"Genius is in-born, may it never be still-born."

"Oysters, irritated by grains of sand, give birth to pearls. Brains, irritated by curiosity, give birth to ideas."

"Brainpower is the bridge to the future; it is what transports you from wishful thinking to willful doing."

"Unless you keep learning & growing, the status quo has no status."

Monday, August 24, 2009


Dilip has sent me an email about consultant Dr Scott Simmerman making an observation to the effect that Evelyn Wood (of Reading Dynamics) was the originator of 'mind-mapping'.

I wrote back to highlight that Dr Simmerman had probably echoed - if I recall correctly - what an earlier old-timer consultant/trainer Bob Pike had said - in writing - about Evelyn Wood, having invented 'mind-mapping'.

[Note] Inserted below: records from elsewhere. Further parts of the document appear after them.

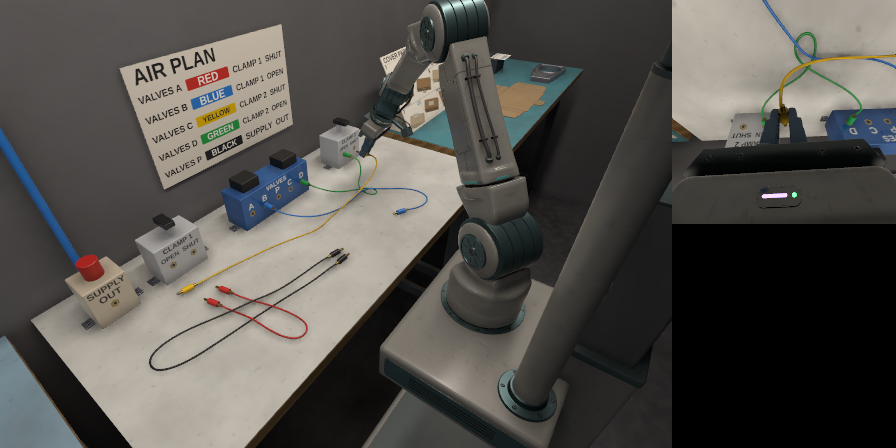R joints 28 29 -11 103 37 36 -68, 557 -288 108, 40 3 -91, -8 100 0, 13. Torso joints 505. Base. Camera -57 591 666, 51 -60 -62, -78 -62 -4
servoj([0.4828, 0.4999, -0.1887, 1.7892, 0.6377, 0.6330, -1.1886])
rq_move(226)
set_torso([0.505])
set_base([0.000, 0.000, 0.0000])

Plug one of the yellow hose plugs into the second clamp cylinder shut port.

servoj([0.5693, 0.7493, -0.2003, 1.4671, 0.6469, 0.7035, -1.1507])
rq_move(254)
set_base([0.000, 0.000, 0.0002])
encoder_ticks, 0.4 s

I also mentioned to Dilip about another school of thought:

Gabriele Rico, a professor of English & Creative Arts, invented 'clustering' (sometimes known as Rico Clusters), based on her doctoral dissertatuion at Stanford University during the mid-70's.

Personally, I have always subscribed to the fact that 'clustering' is the precursor to 'mind-mapping'.

It is quite possible that Evelyn Wood may have come up during the 50's with a rudimentary graphical outline, resembling some sort of "a radiating spoke with truncated lines" as a keyword-based approach to organise info after speed reading, but I can't verify it.

Nonetheless, I have seen many variations with fancy names like 'patterned notes', 'spidergrams', etc.

There are also ramblings from some quarters that Leonardo da vinci was the true progenitor, but I have yet to see any of his sketches or drawings with the effect.

Obviously all these pot shots - I believe probably sparked off by Bok Pike in the 80's - boil down to the fact that Americans just can't accept a Brit for the discovery or invention of 'mind-mapping'.

For me, it's fair to say - in fact I hold this view - that Tony Buzan had certainly taken a very brave stance by sticking his neck out to formalise what is now known to the world as 'mind-mapping', with some refined rules, starting in the seventies or so.

Frankly speaking, any further deliberation in this area is likely to end up as an academic exercise.

After all, the most important thing about it is what works & what doesn't.